Your smart watch can steal your ATM pin

Image
ANI Washington D.C
Last Updated : Jul 07 2016 | 2:42 PM IST

A new research says that wearable devices can give away your passwords.

Scientists from Binghamton University and the Stevens Institute of Technology combined data from embedded sensors in wearable technologies, such as smart-watches and fitness trackers, along with a computer algorithm to crack private PINs and passwords with 80-percent accuracy on the first try and more than 90-percent accuracy after three tries.

"Wearable devices can be exploited. Attackers can reproduce the trajectories of the user's hand then recover secret key entries to ATM cash machines, electronic door locks and keypad-controlled enterprise servers," said researcher Chen Wang.

Researchers conducted 5,000 key-entry tests on three key-based security systems, including an ATM, with 20 adults wearing a variety of technologies over 11 months.

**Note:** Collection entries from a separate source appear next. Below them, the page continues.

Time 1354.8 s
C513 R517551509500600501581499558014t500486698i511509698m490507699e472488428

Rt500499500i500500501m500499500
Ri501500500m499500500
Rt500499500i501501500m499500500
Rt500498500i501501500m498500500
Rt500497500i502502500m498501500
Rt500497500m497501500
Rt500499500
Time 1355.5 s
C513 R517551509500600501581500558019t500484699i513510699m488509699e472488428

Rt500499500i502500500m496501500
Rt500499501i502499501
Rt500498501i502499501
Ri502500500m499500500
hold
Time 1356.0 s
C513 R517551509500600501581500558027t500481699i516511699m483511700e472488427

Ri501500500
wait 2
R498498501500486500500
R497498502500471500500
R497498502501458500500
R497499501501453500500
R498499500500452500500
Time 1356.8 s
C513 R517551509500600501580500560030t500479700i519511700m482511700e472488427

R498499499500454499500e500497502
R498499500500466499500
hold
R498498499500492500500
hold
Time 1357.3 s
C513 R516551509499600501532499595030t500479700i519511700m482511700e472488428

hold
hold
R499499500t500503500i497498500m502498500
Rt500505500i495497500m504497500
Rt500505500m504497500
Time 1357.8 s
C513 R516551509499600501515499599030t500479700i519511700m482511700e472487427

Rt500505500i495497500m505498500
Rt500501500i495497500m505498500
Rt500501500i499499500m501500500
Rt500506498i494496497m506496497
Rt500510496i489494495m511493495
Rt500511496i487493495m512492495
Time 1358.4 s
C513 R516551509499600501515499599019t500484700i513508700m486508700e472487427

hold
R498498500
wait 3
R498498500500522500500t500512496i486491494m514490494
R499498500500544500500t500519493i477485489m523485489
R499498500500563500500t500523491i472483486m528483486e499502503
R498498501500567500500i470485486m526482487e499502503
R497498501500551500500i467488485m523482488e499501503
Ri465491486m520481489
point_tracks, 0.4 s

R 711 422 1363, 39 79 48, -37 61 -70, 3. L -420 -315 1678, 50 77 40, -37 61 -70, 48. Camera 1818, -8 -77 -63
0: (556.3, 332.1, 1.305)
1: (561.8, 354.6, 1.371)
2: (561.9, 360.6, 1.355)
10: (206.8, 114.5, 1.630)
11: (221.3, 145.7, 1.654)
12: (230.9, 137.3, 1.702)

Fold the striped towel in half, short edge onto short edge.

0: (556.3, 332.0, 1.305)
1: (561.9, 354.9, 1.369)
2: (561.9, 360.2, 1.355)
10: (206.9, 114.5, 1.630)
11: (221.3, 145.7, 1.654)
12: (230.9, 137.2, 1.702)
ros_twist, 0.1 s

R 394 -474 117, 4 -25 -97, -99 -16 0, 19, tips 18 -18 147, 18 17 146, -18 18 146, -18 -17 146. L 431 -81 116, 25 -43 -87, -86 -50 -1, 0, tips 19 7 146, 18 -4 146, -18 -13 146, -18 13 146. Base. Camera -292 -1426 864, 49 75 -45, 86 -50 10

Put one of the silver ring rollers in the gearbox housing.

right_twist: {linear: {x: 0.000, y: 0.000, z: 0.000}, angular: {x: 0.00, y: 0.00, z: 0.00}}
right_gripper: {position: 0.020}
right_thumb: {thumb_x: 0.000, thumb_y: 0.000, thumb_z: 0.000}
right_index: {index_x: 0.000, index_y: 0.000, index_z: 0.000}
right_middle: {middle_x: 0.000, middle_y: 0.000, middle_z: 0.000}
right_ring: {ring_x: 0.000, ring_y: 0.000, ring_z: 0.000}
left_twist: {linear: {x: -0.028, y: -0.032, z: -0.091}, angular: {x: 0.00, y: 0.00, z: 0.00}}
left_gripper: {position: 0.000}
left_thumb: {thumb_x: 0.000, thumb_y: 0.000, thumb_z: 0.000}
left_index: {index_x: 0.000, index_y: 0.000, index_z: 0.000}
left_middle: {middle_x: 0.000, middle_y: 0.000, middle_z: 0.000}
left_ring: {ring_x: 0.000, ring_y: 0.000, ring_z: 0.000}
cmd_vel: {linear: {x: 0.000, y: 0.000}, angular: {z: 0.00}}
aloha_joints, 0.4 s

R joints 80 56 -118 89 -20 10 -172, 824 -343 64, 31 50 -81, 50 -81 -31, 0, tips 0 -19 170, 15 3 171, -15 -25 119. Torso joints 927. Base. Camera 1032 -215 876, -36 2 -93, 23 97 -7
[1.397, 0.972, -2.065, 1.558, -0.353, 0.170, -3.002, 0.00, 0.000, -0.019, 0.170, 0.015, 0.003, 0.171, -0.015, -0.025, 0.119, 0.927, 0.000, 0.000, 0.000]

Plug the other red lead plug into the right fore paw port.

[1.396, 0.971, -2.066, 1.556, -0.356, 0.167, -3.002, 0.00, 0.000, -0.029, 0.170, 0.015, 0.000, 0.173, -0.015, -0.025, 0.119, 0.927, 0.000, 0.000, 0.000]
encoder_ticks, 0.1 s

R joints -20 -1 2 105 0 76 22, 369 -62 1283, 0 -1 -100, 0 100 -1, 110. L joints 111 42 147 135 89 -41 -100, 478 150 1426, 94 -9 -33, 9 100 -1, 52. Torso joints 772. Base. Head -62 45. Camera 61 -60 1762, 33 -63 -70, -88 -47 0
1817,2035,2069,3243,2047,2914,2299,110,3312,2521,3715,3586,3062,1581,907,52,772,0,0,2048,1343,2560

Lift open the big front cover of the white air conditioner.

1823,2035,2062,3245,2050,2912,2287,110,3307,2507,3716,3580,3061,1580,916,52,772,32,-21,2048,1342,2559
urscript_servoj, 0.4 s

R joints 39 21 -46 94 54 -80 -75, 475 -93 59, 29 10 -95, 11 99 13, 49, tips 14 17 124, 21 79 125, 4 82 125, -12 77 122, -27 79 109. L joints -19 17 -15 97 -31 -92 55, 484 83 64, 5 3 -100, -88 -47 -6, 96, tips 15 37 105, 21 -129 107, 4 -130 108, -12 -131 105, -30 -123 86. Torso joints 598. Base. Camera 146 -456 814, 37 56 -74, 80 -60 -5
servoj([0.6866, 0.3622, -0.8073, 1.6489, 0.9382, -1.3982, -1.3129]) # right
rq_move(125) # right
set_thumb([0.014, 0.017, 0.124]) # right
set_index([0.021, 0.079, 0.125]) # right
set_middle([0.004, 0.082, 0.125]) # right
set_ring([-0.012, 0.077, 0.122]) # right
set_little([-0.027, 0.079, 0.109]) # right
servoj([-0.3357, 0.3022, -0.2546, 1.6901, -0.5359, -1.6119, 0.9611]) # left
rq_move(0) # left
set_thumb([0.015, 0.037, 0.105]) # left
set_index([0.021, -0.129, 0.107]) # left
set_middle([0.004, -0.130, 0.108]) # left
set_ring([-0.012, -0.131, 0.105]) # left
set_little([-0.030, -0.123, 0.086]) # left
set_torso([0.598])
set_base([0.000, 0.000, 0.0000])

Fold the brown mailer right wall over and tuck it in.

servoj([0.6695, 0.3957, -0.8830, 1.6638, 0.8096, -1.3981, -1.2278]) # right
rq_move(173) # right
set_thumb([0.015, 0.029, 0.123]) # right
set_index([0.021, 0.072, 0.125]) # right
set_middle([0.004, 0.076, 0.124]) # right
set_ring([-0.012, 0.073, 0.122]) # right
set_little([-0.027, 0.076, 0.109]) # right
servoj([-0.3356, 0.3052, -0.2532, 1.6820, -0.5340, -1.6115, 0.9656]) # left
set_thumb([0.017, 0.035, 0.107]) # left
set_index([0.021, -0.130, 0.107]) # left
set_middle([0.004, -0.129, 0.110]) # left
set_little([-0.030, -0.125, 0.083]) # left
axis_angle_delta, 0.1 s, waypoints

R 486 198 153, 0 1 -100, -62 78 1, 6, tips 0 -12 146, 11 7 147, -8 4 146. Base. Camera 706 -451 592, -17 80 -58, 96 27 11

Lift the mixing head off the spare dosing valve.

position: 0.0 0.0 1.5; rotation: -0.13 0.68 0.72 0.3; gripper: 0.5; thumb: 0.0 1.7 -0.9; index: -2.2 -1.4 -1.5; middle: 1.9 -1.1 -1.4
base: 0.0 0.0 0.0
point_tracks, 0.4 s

The team was able to record millimeter-level information of fine-grained hand movements from accelerometers, gyroscopes and magnetometers inside the wearable technologies regardless of a hand's pose.

Those measurements lead to distance and direction estimations between consecutive keystrokes, which the team's "Backward PIN-sequence Inference Algorithm" used to break codes with alarming accuracy without context clues about the keypad.

According to the research team, this is the first technique that reveals personal PINs by exploiting information from wearable devices without the need for contextual information.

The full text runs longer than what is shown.